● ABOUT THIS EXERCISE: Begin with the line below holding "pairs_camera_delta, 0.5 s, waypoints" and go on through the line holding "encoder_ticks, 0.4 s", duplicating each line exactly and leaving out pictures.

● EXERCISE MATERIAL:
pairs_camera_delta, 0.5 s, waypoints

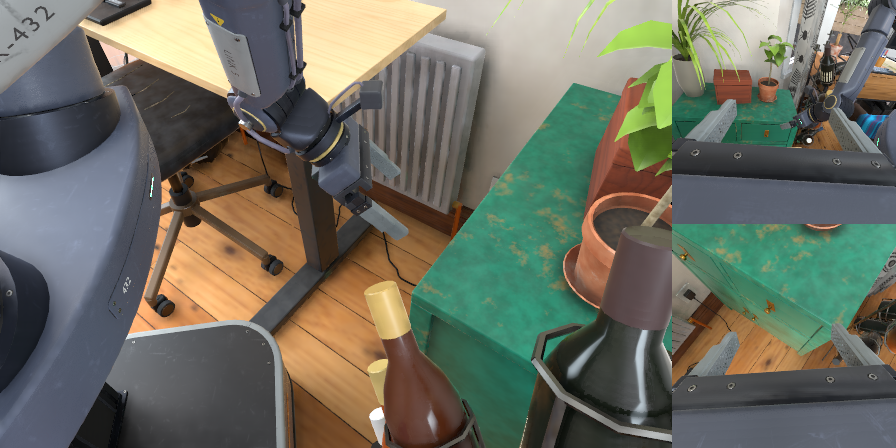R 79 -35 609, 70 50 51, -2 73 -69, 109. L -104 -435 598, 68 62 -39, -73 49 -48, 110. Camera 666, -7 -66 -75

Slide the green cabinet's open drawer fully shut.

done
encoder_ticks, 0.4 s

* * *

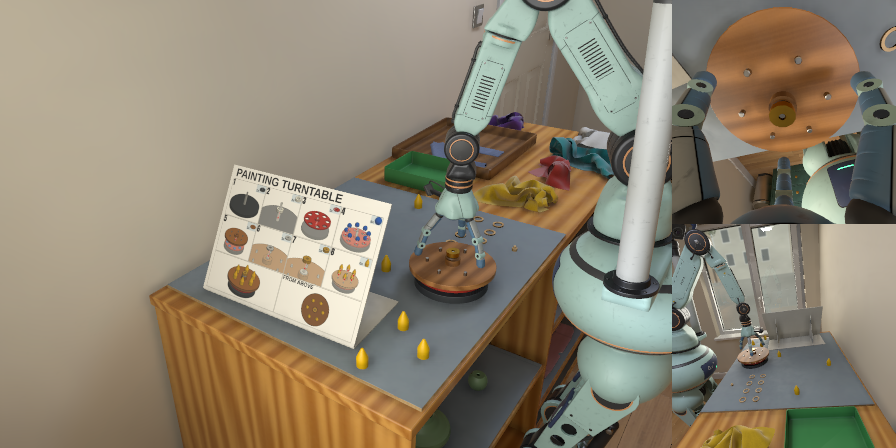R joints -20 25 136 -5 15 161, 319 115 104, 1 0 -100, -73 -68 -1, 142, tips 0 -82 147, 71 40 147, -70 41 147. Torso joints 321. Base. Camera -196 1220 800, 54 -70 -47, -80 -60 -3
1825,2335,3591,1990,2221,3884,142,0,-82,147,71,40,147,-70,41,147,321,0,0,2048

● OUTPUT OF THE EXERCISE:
pairs_camera_delta, 0.5 s, waypoints

R 79 -35 609, 70 50 51, -2 73 -69, 109. L -104 -435 598, 68 62 -39, -73 49 -48, 110. Camera 666, -7 -66 -75

Slide the green cabinet's open drawer fully shut.

done
encoder_ticks, 0.4 s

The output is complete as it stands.